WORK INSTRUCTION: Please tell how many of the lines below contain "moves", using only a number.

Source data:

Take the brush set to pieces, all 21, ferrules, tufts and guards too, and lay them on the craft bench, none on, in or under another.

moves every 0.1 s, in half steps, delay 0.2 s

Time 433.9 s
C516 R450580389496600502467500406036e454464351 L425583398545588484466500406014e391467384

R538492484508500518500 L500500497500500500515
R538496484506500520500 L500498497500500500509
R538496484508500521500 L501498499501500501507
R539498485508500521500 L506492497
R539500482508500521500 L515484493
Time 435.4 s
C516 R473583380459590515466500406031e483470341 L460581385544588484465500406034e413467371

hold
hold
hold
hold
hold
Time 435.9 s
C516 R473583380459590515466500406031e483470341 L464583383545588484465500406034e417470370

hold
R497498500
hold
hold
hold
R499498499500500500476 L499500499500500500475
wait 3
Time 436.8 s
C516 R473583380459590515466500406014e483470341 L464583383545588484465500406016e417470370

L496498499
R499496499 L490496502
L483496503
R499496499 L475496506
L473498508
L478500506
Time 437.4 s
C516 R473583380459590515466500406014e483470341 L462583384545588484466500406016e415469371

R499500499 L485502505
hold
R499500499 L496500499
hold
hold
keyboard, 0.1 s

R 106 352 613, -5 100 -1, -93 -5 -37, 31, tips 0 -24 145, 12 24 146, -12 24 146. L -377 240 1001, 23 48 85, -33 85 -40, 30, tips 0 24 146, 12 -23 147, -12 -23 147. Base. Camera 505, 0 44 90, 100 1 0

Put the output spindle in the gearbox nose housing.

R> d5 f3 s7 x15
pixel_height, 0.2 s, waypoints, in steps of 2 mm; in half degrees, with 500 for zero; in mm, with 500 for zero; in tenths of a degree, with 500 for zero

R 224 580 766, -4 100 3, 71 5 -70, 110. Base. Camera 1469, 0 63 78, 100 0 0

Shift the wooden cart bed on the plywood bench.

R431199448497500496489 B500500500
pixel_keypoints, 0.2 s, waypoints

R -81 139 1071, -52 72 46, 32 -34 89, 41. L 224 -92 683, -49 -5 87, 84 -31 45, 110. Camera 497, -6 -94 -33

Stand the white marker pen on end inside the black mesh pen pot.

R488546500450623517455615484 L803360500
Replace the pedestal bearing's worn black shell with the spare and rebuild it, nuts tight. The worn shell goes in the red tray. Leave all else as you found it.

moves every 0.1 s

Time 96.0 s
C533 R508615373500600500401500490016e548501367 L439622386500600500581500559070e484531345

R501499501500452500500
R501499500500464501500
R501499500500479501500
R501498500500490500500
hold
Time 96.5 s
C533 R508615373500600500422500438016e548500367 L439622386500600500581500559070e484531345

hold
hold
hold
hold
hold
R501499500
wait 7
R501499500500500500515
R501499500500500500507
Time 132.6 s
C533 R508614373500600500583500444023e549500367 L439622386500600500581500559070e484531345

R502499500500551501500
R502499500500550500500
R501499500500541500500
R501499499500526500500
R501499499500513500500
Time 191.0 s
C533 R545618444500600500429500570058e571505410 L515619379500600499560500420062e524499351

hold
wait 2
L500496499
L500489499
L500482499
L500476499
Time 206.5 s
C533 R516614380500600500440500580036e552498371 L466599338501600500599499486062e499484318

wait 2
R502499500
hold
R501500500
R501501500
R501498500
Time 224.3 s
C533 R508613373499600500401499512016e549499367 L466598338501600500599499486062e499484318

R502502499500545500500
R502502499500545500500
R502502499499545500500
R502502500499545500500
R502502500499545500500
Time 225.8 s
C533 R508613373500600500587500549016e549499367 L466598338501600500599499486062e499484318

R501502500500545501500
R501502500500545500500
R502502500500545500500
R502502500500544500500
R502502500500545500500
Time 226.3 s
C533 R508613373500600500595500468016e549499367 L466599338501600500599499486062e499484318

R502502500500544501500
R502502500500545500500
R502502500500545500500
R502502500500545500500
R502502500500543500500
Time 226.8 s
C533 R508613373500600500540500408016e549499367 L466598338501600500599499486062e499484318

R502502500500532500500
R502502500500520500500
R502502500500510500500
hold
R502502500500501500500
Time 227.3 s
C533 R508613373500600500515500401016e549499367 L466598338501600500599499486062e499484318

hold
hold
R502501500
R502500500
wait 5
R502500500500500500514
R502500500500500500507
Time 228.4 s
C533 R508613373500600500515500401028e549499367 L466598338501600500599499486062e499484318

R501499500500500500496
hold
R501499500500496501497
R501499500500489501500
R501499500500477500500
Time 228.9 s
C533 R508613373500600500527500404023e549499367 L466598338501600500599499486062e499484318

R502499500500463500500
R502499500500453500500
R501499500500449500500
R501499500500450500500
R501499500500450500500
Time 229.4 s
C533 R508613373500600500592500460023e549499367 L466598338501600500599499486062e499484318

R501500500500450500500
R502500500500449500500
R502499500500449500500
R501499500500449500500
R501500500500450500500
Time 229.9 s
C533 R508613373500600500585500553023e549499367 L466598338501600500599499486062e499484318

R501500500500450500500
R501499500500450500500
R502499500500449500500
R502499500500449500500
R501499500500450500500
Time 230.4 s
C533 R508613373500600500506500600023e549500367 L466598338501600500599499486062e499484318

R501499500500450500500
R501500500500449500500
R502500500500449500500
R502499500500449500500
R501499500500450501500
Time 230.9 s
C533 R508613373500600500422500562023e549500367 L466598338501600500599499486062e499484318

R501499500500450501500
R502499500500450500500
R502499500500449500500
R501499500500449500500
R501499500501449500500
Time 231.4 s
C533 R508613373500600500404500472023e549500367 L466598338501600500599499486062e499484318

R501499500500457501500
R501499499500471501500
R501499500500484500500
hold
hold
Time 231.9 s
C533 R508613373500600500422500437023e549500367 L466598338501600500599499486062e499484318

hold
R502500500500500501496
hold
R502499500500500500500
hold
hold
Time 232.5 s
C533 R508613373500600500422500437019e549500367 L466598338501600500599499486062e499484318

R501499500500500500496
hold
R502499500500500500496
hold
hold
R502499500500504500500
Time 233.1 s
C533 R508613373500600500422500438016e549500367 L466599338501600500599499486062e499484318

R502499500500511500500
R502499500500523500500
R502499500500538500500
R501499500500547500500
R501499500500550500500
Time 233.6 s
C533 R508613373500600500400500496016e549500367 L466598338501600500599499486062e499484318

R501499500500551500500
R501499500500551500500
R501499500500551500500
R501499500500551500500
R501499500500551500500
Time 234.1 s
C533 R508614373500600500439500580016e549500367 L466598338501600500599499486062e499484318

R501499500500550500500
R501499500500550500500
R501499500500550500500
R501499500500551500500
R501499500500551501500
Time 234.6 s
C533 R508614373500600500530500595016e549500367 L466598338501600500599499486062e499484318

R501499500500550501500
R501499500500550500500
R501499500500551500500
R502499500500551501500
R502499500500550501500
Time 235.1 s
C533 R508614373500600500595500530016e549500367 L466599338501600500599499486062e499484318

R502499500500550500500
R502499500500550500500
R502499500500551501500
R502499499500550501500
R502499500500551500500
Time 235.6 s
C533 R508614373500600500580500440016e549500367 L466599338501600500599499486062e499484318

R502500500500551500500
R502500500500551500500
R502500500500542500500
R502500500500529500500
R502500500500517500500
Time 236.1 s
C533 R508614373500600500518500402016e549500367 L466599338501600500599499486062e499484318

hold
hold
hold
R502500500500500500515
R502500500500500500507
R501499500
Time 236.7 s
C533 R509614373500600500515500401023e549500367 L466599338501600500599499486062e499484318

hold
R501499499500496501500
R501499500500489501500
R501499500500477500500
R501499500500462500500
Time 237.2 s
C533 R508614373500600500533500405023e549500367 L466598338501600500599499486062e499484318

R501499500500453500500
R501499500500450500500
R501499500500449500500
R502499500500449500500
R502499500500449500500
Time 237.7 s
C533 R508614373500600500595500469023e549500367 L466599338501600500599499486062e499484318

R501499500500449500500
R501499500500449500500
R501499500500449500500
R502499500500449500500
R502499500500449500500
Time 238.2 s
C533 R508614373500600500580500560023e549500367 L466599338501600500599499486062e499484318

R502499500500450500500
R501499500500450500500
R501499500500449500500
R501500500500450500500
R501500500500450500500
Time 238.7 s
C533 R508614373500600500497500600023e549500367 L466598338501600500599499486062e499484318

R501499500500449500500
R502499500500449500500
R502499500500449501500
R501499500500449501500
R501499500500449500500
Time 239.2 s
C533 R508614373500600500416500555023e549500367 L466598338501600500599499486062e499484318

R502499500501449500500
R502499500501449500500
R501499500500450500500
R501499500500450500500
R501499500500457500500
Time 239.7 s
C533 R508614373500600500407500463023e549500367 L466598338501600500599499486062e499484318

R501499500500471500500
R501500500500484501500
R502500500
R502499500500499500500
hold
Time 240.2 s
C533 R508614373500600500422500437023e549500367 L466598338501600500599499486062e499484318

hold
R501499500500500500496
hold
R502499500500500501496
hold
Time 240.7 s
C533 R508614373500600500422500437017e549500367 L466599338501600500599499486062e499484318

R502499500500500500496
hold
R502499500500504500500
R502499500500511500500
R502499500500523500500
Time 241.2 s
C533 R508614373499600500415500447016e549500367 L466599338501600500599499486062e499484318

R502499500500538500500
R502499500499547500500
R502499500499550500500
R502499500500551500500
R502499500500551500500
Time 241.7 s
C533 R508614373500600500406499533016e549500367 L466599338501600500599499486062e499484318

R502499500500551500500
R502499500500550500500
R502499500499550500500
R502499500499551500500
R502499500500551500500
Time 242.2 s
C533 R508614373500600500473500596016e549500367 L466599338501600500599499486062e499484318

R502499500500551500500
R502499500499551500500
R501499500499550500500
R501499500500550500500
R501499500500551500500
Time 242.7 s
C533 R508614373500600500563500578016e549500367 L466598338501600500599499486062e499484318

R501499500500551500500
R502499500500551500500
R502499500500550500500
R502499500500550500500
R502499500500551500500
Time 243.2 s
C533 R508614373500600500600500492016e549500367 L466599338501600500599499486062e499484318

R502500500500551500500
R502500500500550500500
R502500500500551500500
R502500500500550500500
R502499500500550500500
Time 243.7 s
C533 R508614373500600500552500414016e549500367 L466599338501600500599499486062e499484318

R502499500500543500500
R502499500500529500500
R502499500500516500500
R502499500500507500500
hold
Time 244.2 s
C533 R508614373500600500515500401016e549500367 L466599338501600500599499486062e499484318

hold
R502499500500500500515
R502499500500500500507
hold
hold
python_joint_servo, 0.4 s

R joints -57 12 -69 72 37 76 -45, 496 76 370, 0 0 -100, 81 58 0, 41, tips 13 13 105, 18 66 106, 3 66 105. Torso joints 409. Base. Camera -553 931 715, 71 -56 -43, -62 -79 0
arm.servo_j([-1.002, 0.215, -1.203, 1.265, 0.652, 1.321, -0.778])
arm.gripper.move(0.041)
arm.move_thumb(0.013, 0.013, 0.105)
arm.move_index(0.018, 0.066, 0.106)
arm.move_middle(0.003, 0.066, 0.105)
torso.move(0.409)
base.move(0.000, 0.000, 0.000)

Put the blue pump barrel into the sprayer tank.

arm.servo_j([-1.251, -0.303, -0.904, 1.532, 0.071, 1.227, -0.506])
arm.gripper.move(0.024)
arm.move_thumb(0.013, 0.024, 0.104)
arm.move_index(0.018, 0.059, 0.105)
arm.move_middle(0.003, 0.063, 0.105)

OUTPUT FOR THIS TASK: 2